Hugo “Yogi” Pinell (1945-2015)

From the September-October 2015 issue of News & Letters

On Aug. 12, Hugo “Yogi” Pinell (1945-2015) was killed in the California State Prison-Sacramento. Pinell was a comrade of George Jackson, W.L. Nolen, James Carr, and other founders of the modern prison movement. He was released from solitary confinement in 2014 after 45 years, the longest any state prisoner has spent in solitary.

Hugo Pinell in 1976 during his trial as one of the San Quentin 6 and in 2011, while still in solitary confinement.

Hugo Pinell in 1976 during his trial as one of the San Quentin 6 and in 2011, while still in solitary confinement.

At the time of the attack Pinell was the last one in a canteen line. He knew to watch his back and chose to be last. A guard allowed another prisoner to join the line after it was closed, and one more dashed in; these men were the killers. It was only after Pinell’s murder caused outrage among the prisoners that the so-called “riot,” reported by the mainstream press, happened in which others were injured.

RACIST DEADLY PRISON GUARDS

After the attack some guards posted racist, hate-filled messages on social media. It has been reported that some held a party to celebrate the murder. California Department of Corrections (CDC) must bear most of the responsibility for Pinell’s death. The potential for an assassination was clear. Pinell had received death threats, yet the CDC insisted on placing him in jeopardy.

A statement by Luis Bato Talamantez, David General Giap Johnson and Willie Sundiata Tate read:

“We mourn the loss of our comrade brother, Yogi…The prisoners who did it acted as agents of the state. It comes at a time when prisoners are collectively trying to end decades of internal strife. Those who took his life have done a disservice to our movement; their actions served the cause of the same oppressor we fought against!”

The timing may not have been coincidental either. August is celebrated as Black August for the founding of the prison wing of Black liberation. It is an anniversary of the 2011 and 2013 hunger strikes, as well as the 2012 Agreement to End Hostilities.

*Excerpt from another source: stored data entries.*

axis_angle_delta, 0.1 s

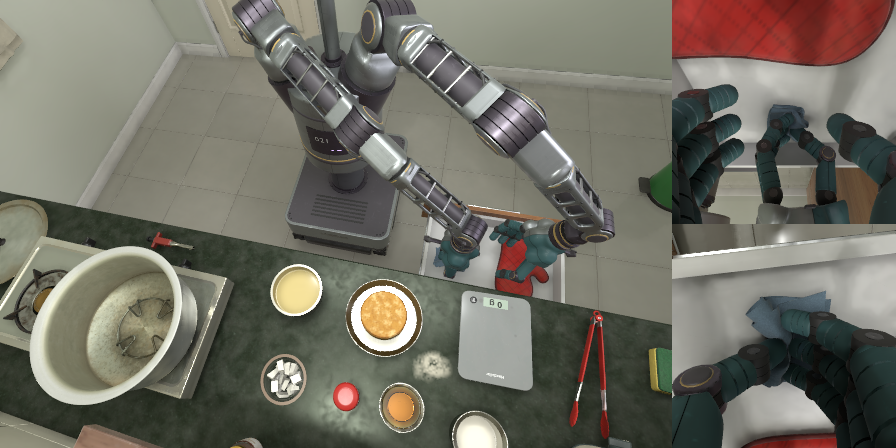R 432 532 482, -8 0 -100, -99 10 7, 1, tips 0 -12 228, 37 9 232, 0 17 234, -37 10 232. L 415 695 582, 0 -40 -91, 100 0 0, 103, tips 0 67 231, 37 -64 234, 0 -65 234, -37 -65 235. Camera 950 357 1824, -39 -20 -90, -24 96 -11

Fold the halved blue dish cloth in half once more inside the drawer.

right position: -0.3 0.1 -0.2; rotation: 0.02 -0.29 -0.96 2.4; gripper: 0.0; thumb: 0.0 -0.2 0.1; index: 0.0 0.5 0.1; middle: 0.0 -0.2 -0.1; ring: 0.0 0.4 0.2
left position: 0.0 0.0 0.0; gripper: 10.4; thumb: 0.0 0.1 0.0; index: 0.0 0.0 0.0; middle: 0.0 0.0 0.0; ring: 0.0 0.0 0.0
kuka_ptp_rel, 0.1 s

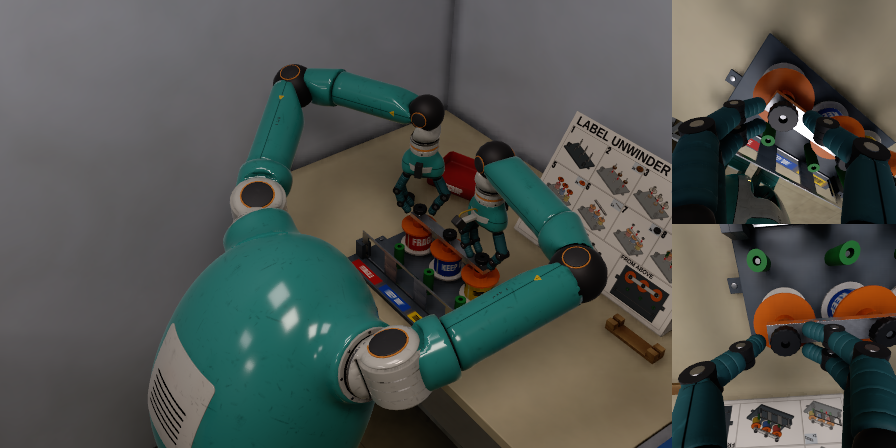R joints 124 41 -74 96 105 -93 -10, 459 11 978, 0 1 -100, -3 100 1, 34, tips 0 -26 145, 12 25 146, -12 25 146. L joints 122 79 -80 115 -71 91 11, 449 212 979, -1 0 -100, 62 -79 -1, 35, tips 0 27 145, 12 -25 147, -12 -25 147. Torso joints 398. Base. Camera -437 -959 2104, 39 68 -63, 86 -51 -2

Yogi Pinell reflected recently on his life: “For me, it begins with the new W.L. Nolen in San Quentin in March in 1967, because I remember the old W.L. in Soledad, in 1963-64, when he was consistently messing up, as were most of us youngsters. Therefore, when the new W.L. greeted me in San Quentin, and he was handing me some literature and telling me about the Black Consciousness studies, the Self Reliant Principles of living, the Black Liberation Movement and the building of the New Man, he became my principal example because I noticed the positive and significant changes in him. He used Malcolm as our primary example of self-transformation and he felt that all of us brothers could make that same transformation…Most of us were very young, doing short sentences (supposedly), had been through the gladiator stations, Tracy and Soledad, and the time and place was right for self-change. We had the teachers, examples, the literature, the means and the opportunities, so it was up to us, how seriously devoted we would be toward real self-change…to join the liberation movement we had to understand the meaning of liberate and, to embark on a commitment to freedom, we had to do away with old ways, old habits, f—d up mentality, the club, homeboy set mentality and attitude.”

This discovery of revolutionary thought was part of a worldwide movement that was transforming the consciousness of oppressed people—workers, peasants, women, LGBTQ people, the disabled, the youth, the outcast. In turn, what these men created was an astonishing collective act that picked up on the developing racist backlash against the 1960s revolutionary movements and saw that the counter-revolution was going to strike its blows against the Black and Latino working class through mass criminalization.

The future of the historic Agreement to End Hostilities hangs in the balance. In the past, guards have been successful in setting prisoners against each other after the prisoners themselves started to cooperate. Will the guards’ divide and conquer strategy fail this time? One thing is clear: the young prisoners, who hadn’t been political before coming into prison, are getting radicalized by this.